Executive Director of the International Coalition of Sites of Conscience

Rohingya Communities Tell their Own Stories

Since 2022, GIJTR is working with Historias en KM (HEK), a documentary production company in Colombia, to find innovative ways to collect and share the stories of Rohingya refugees living in the camps of Cox's Bazar. Partners worked alongside community members and local Bangladeshi artists to train a group of Rohingya and Bangladeshi film-makers to bring the voices of Rohingya refugees and community members to the screen. After some introductory sessions on documentary techniques and production, Rohingya and Bangladeshi members launched AARAR Productions, a team currently working on short documentary films that capture people's lives in the camps.

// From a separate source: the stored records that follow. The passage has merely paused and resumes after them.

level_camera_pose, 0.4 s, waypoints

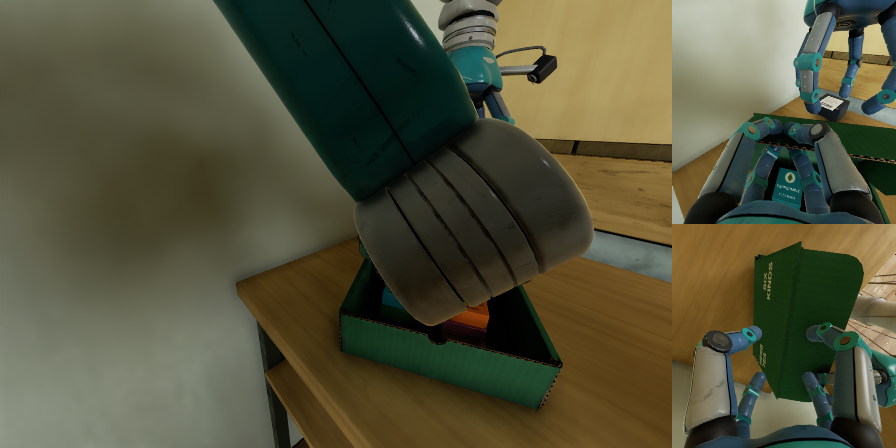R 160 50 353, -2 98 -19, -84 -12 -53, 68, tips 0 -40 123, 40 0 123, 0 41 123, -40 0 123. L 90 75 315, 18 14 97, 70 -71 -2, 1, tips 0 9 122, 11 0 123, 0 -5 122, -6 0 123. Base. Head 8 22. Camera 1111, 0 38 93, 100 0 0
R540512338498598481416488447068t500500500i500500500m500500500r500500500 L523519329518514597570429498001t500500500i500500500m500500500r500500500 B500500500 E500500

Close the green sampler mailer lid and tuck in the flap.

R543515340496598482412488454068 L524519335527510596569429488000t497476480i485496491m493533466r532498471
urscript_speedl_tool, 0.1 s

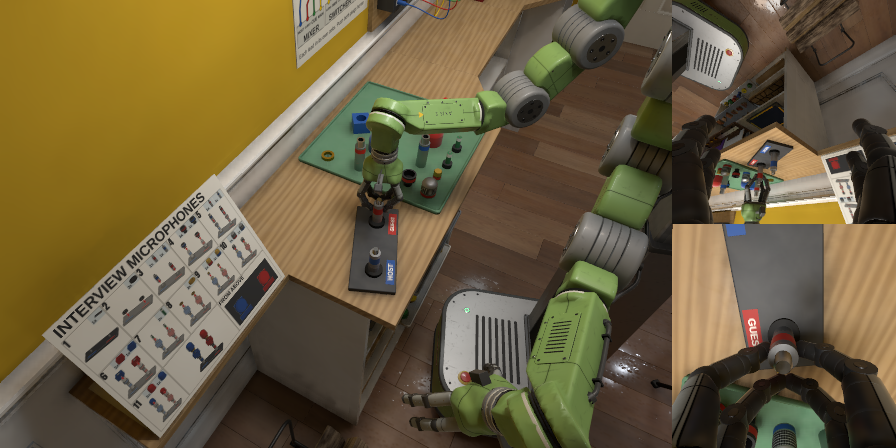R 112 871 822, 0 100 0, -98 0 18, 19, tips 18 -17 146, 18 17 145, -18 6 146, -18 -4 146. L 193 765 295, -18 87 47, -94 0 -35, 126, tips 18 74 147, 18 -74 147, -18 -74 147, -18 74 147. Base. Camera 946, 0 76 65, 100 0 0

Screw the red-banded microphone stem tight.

Arts Against Rohingya Genocide Storytelling, Workshops and Exhibitions

With the support of ICSC, 12 Bangladeshi artists and 40 Rohingya Art Facilitators engaged in an arts storytelling project to cover 10 camps with more than 400 community participants. The workshops included paintings, photography, collage, embroidery, body mapping, singing, storytelling and other formats depicting graphic and symbolic representations of atrocities, cross-border journey, resilience in the camps and reconstruction of the Rohingya identity. Art exhibitions with materials produced by the communities were set up in 8 camps with an attendance of nearly 12,800 Rohingya visitors engaged.
From March to June 2024, ICSC and its local partner SAVE launched an exhibition on Arts Against the Rohingya Genocide with the artwork of the communities from the refugee camps at the Liberation War Museum in Dhaka, named A Long Journey – Rohingya Longing for their Homeland, with the attendance of Bangladeshi authorities, international community, media, relevant stakeholders and general public, recording over 6,000 visitors. The exhibition featured over 120 pieces such as paintings, embroidery, patchwork, bodymaps, photography and posters. A selection of the exhibition has also been programmed in the Bangkok Cultural Center (Thailand) and in Chittagong (Bangladesh).

Community-Led Documentation and Genetic Database Collection

From 2022 to 2024, a team of Rohingya interviewers trained by GIJTR partners collected 1109 interviews with victims and witnesses of human rights violations in Rakhine State against the Rohingya, and a specialized team uploaded them to a secure database following agreed protocols with international accountability mechanisms.
In a separate initiative to create a DNA databank, a team of Rohingya technicians trained by GIJTR partners collected more than 2,000 DNA samples and antemortem interviews in 2023 to document 576 missing and disappeared persons in Rakhine State, in a first phase of an ongoing process.

According to the UN Refugee Agency, nearly a million Rohingya refugees have fled violence in Myanmar to refugee camps in Bangladesh since the early 1990s.
Most refugees are women and children, with 40 percent of those living in the camps under 12 years old. Here, GIJTR Program Director, Dario Colmenares Millán, listens to the stories of just some of them during an August 2019 trip to Cox's Bazar.
During the same trip, members of the GIJTR gather with members of the Rohingya community to hear their concerns and hopes for the future.
A banner hangs in one camp detailing refugees' demands for repatriation.
The GIJTR is working to identify local artists in the camps who can help design and lead memorialization projects for survivors.
GIJTR partners are working closely with women in the Rohingya community to ensure their experiences and perspectives are incorporated into justice and accountability efforts. For more on GIJTR's work with women in the camps, see below.

For the Record: Rohingya Women Tell Their Stories

Given that women and girls are disproportionately affected by conflict, and that in recent months there has been a spike in domestic violence reported in Rohingya camps in Bangladesh, the GIJTR is working to ensure that women’s voices are not lost in truth and justice initiatives.